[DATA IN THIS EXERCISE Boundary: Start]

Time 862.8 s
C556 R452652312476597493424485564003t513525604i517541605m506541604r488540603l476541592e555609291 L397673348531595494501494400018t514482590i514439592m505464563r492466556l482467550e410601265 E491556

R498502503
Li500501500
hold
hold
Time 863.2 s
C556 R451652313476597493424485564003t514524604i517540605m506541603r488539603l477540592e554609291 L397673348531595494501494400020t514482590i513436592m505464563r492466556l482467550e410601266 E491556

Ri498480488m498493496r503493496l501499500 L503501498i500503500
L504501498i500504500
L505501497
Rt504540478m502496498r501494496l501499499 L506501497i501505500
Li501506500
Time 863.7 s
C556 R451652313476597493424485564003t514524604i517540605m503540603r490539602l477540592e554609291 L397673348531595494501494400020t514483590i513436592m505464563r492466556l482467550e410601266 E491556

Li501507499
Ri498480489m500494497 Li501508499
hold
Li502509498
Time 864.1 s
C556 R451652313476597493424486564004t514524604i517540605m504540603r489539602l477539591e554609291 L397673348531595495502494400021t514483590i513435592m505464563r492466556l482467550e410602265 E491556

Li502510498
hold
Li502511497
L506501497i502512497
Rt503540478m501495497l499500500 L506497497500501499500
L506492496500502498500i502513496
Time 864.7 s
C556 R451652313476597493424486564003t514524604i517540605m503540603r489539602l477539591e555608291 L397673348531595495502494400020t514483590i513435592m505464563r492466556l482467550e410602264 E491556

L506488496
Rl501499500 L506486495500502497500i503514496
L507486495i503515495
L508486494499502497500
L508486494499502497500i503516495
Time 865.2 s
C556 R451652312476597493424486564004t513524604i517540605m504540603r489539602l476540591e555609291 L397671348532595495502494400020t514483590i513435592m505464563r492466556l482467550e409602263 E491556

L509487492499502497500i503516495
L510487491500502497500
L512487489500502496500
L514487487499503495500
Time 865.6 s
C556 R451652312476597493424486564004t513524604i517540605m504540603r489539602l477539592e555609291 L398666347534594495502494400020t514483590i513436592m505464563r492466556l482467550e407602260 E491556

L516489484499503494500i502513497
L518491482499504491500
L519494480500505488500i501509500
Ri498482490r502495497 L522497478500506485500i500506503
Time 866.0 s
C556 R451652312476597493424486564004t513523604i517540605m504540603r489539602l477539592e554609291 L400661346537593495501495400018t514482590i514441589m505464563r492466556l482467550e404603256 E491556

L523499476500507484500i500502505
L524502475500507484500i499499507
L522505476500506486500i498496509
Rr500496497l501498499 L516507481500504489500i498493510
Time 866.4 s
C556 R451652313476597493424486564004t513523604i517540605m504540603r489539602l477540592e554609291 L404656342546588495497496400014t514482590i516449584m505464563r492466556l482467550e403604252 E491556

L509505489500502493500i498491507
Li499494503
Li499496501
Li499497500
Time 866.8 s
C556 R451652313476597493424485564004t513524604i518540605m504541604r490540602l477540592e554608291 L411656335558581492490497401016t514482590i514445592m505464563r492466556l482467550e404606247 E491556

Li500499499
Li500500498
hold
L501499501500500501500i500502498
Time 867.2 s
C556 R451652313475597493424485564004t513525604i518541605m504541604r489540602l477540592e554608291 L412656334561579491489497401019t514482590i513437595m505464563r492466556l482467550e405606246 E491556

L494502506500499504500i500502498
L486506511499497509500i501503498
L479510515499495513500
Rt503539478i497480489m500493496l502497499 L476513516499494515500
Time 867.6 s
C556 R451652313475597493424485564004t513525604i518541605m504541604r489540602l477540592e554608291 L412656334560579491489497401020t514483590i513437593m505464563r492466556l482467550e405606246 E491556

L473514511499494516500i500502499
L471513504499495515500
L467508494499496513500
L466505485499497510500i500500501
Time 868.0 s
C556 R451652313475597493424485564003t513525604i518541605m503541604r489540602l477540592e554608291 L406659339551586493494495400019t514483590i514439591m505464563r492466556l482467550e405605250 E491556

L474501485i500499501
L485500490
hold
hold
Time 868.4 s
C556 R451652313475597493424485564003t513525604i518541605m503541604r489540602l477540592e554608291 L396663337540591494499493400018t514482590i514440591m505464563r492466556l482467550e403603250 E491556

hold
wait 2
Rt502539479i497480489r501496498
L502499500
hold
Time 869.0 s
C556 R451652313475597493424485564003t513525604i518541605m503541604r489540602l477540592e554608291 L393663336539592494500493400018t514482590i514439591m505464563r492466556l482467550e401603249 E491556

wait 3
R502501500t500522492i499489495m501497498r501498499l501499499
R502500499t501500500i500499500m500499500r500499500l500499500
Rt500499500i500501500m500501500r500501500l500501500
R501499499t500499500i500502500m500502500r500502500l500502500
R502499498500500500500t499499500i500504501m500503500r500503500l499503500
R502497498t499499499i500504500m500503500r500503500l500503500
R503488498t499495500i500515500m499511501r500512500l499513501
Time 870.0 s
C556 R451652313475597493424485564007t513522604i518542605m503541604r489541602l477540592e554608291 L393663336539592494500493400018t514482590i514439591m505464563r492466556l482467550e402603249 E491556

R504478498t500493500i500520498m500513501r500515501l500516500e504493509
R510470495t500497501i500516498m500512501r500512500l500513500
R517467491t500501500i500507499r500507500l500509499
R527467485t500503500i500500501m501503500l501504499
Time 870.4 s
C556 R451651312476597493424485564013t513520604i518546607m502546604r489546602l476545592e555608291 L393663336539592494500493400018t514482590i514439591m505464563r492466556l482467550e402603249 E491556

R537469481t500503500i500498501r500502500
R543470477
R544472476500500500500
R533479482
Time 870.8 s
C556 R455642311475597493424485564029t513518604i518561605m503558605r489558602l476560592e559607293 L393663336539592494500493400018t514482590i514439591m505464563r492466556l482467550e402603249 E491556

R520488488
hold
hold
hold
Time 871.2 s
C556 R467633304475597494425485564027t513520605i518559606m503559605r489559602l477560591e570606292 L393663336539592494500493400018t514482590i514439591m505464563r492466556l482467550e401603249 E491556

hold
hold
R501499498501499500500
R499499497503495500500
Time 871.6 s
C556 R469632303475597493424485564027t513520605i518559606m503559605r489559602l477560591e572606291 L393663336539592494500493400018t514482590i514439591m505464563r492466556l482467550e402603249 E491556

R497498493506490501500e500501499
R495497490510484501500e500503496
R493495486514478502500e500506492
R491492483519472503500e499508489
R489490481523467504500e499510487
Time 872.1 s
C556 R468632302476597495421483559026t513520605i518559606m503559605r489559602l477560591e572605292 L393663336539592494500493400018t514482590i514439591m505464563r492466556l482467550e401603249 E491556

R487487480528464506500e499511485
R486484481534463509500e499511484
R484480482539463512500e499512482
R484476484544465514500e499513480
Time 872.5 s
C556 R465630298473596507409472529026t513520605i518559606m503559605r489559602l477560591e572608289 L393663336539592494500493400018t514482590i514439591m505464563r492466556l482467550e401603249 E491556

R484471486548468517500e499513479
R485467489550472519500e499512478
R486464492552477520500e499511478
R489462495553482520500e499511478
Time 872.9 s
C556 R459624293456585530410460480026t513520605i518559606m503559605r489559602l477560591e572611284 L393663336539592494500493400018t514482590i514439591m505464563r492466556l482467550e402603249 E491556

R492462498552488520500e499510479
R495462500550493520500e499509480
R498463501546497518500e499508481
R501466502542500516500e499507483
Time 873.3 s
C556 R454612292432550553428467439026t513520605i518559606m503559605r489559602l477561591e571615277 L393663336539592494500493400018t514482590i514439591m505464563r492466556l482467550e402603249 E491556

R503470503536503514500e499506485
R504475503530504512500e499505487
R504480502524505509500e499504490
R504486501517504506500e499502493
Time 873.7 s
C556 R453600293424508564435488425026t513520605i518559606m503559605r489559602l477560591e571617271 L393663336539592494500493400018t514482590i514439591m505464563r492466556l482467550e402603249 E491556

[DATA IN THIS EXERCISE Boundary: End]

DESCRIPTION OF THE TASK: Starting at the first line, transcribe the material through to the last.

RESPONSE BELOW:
Time 862.8 s
C556 R452652312476597493424485564003t513525604i517541605m506541604r488540603l476541592e555609291 L397673348531595494501494400018t514482590i514439592m505464563r492466556l482467550e410601265 E491556

R498502503
Li500501500
hold
hold
Time 863.2 s
C556 R451652313476597493424485564003t514524604i517540605m506541603r488539603l477540592e554609291 L397673348531595494501494400020t514482590i513436592m505464563r492466556l482467550e410601266 E491556

Ri498480488m498493496r503493496l501499500 L503501498i500503500
L504501498i500504500
L505501497
Rt504540478m502496498r501494496l501499499 L506501497i501505500
Li501506500
Time 863.7 s
C556 R451652313476597493424485564003t514524604i517540605m503540603r490539602l477540592e554609291 L397673348531595494501494400020t514483590i513436592m505464563r492466556l482467550e410601266 E491556

Li501507499
Ri498480489m500494497 Li501508499
hold
Li502509498
Time 864.1 s
C556 R451652313476597493424486564004t514524604i517540605m504540603r489539602l477539591e554609291 L397673348531595495502494400021t514483590i513435592m505464563r492466556l482467550e410602265 E491556

Li502510498
hold
Li502511497
L506501497i502512497
Rt503540478m501495497l499500500 L506497497500501499500
L506492496500502498500i502513496
Time 864.7 s
C556 R451652313476597493424486564003t514524604i517540605m503540603r489539602l477539591e555608291 L397673348531595495502494400020t514483590i513435592m505464563r492466556l482467550e410602264 E491556

L506488496
Rl501499500 L506486495500502497500i503514496
L507486495i503515495
L508486494499502497500
L508486494499502497500i503516495
Time 865.2 s
C556 R451652312476597493424486564004t513524604i517540605m504540603r489539602l476540591e555609291 L397671348532595495502494400020t514483590i513435592m505464563r492466556l482467550e409602263 E491556

L509487492499502497500i503516495
L510487491500502497500
L512487489500502496500
L514487487499503495500
Time 865.6 s
C556 R451652312476597493424486564004t513524604i517540605m504540603r489539602l477539592e555609291 L398666347534594495502494400020t514483590i513436592m505464563r492466556l482467550e407602260 E491556

L516489484499503494500i502513497
L518491482499504491500
L519494480500505488500i501509500
Ri498482490r502495497 L522497478500506485500i500506503
Time 866.0 s
C556 R451652312476597493424486564004t513523604i517540605m504540603r489539602l477539592e554609291 L400661346537593495501495400018t514482590i514441589m505464563r492466556l482467550e404603256 E491556

L523499476500507484500i500502505
L524502475500507484500i499499507
L522505476500506486500i498496509
Rr500496497l501498499 L516507481500504489500i498493510
Time 866.4 s
C556 R451652313476597493424486564004t513523604i517540605m504540603r489539602l477540592e554609291 L404656342546588495497496400014t514482590i516449584m505464563r492466556l482467550e403604252 E491556

L509505489500502493500i498491507
Li499494503
Li499496501
Li499497500
Time 866.8 s
C556 R451652313476597493424485564004t513524604i518540605m504541604r490540602l477540592e554608291 L411656335558581492490497401016t514482590i514445592m505464563r492466556l482467550e404606247 E491556

Li500499499
Li500500498
hold
L501499501500500501500i500502498
Time 867.2 s
C556 R451652313475597493424485564004t513525604i518541605m504541604r489540602l477540592e554608291 L412656334561579491489497401019t514482590i513437595m505464563r492466556l482467550e405606246 E491556

L494502506500499504500i500502498
L486506511499497509500i501503498
L479510515499495513500
Rt503539478i497480489m500493496l502497499 L476513516499494515500
Time 867.6 s
C556 R451652313475597493424485564004t513525604i518541605m504541604r489540602l477540592e554608291 L412656334560579491489497401020t514483590i513437593m505464563r492466556l482467550e405606246 E491556

L473514511499494516500i500502499
L471513504499495515500
L467508494499496513500
L466505485499497510500i500500501
Time 868.0 s
C556 R451652313475597493424485564003t513525604i518541605m503541604r489540602l477540592e554608291 L406659339551586493494495400019t514483590i514439591m505464563r492466556l482467550e405605250 E491556

L474501485i500499501
L485500490
hold
hold
Time 868.4 s
C556 R451652313475597493424485564003t513525604i518541605m503541604r489540602l477540592e554608291 L396663337540591494499493400018t514482590i514440591m505464563r492466556l482467550e403603250 E491556

hold
wait 2
Rt502539479i497480489r501496498
L502499500
hold
Time 869.0 s
C556 R451652313475597493424485564003t513525604i518541605m503541604r489540602l477540592e554608291 L393663336539592494500493400018t514482590i514439591m505464563r492466556l482467550e401603249 E491556

wait 3
R502501500t500522492i499489495m501497498r501498499l501499499
R502500499t501500500i500499500m500499500r500499500l500499500
Rt500499500i500501500m500501500r500501500l500501500
R501499499t500499500i500502500m500502500r500502500l500502500
R502499498500500500500t499499500i500504501m500503500r500503500l499503500
R502497498t499499499i500504500m500503500r500503500l500503500
R503488498t499495500i500515500m499511501r500512500l499513501
Time 870.0 s
C556 R451652313475597493424485564007t513522604i518542605m503541604r489541602l477540592e554608291 L393663336539592494500493400018t514482590i514439591m505464563r492466556l482467550e402603249 E491556

R504478498t500493500i500520498m500513501r500515501l500516500e504493509
R510470495t500497501i500516498m500512501r500512500l500513500
R517467491t500501500i500507499r500507500l500509499
R527467485t500503500i500500501m501503500l501504499
Time 870.4 s
C556 R451651312476597493424485564013t513520604i518546607m502546604r489546602l476545592e555608291 L393663336539592494500493400018t514482590i514439591m505464563r492466556l482467550e402603249 E491556

R537469481t500503500i500498501r500502500
R543470477
R544472476500500500500
R533479482
Time 870.8 s
C556 R455642311475597493424485564029t513518604i518561605m503558605r489558602l476560592e559607293 L393663336539592494500493400018t514482590i514439591m505464563r492466556l482467550e402603249 E491556

R520488488
hold
hold
hold
Time 871.2 s
C556 R467633304475597494425485564027t513520605i518559606m503559605r489559602l477560591e570606292 L393663336539592494500493400018t514482590i514439591m505464563r492466556l482467550e401603249 E491556

hold
hold
R501499498501499500500
R499499497503495500500
Time 871.6 s
C556 R469632303475597493424485564027t513520605i518559606m503559605r489559602l477560591e572606291 L393663336539592494500493400018t514482590i514439591m505464563r492466556l482467550e402603249 E491556

R497498493506490501500e500501499
R495497490510484501500e500503496
R493495486514478502500e500506492
R491492483519472503500e499508489
R489490481523467504500e499510487
Time 872.1 s
C556 R468632302476597495421483559026t513520605i518559606m503559605r489559602l477560591e572605292 L393663336539592494500493400018t514482590i514439591m505464563r492466556l482467550e401603249 E491556

R487487480528464506500e499511485
R486484481534463509500e499511484
R484480482539463512500e499512482
R484476484544465514500e499513480
Time 872.5 s
C556 R465630298473596507409472529026t513520605i518559606m503559605r489559602l477560591e572608289 L393663336539592494500493400018t514482590i514439591m505464563r492466556l482467550e401603249 E491556

R484471486548468517500e499513479
R485467489550472519500e499512478
R486464492552477520500e499511478
R489462495553482520500e499511478
Time 872.9 s
C556 R459624293456585530410460480026t513520605i518559606m503559605r489559602l477560591e572611284 L393663336539592494500493400018t514482590i514439591m505464563r492466556l482467550e402603249 E491556

R492462498552488520500e499510479
R495462500550493520500e499509480
R498463501546497518500e499508481
R501466502542500516500e499507483
Time 873.3 s
C556 R454612292432550553428467439026t513520605i518559606m503559605r489559602l477561591e571615277 L393663336539592494500493400018t514482590i514439591m505464563r492466556l482467550e402603249 E491556

R503470503536503514500e499506485
R504475503530504512500e499505487
R504480502524505509500e499504490
R504486501517504506500e499502493
Time 873.7 s
C556 R453600293424508564435488425026t513520605i518559606m503559605r489559602l477560591e571617271 L393663336539592494500493400018t514482590i514439591m505464563r492466556l482467550e402603249 E491556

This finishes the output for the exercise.